When comparing BMSR with Tobacco, the former tends to be accessible and overall pop friendly with more tangible lyrical themes. Tobacco on the other hand, while using the same core instruments, tends to be more experimental and abrasive, often featuring songs that have been sonically mutilated. More differences come to light in the live performance, where BMSR has typically featured a full band, Tobacco has been a more stripped down performance with less live instrumentation.
History
When prompted on the origin of BMSR, frontman Tobacco stated the following:
I had started off really noisy and abstract with Allegheny White Fish. We were all so happy with ourselves for coming up with that name in 10th grade, but it wasn’t too funny 4 years later. Then ssc [satanstompingcaterpillars] was like my way to be more melodic all the time, and a little more serious. Then when it started to shift again into something I might be a little more comfortable performing live, I brought in the rest of the band and we changed over again. I’ve always felt like these ideas shouldn’t outstay their welcome. 3 or 4 records is enough, because I get really bored, and I like to keep these bands and ideas as pure as I can, in their places in time, until it seems like I’ve finally gotten it right.[5]

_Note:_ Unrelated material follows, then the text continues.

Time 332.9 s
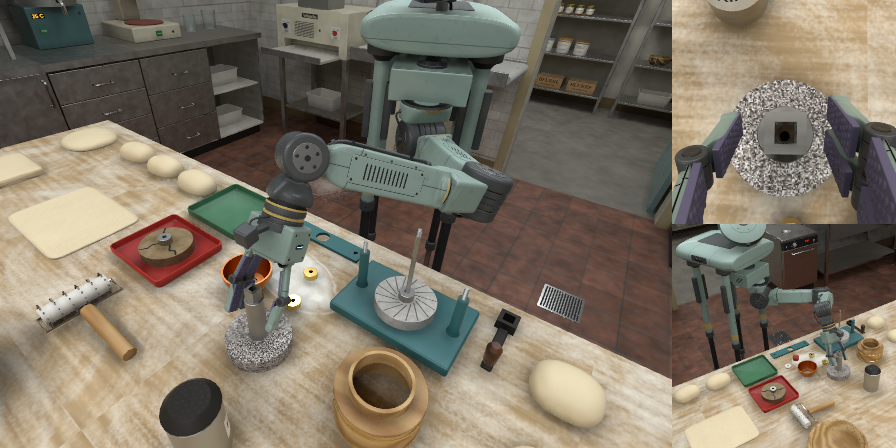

From 1996 to 2000, musician Tobacco, along with other musicians, worked on and recorded songs for the Allegheny White Fish Tapes. When former member Power Pill Fist joined, a side project called satanstompingcaterpillars was born and became active from 2000 to 2002. Under the project, the members self-released their music on different labels, including Fuckeroo and Side 8. After their third album, The Most Wonderfulest Thing in 2002, the newly banded together musicians added three members, Father Hummingbird, The Seven Fields of Aphelion and Iffernaut. They changed their name to form Black Moth Super Rainbow (BMSR) in 2003. Tobacco and BMSR are both active today.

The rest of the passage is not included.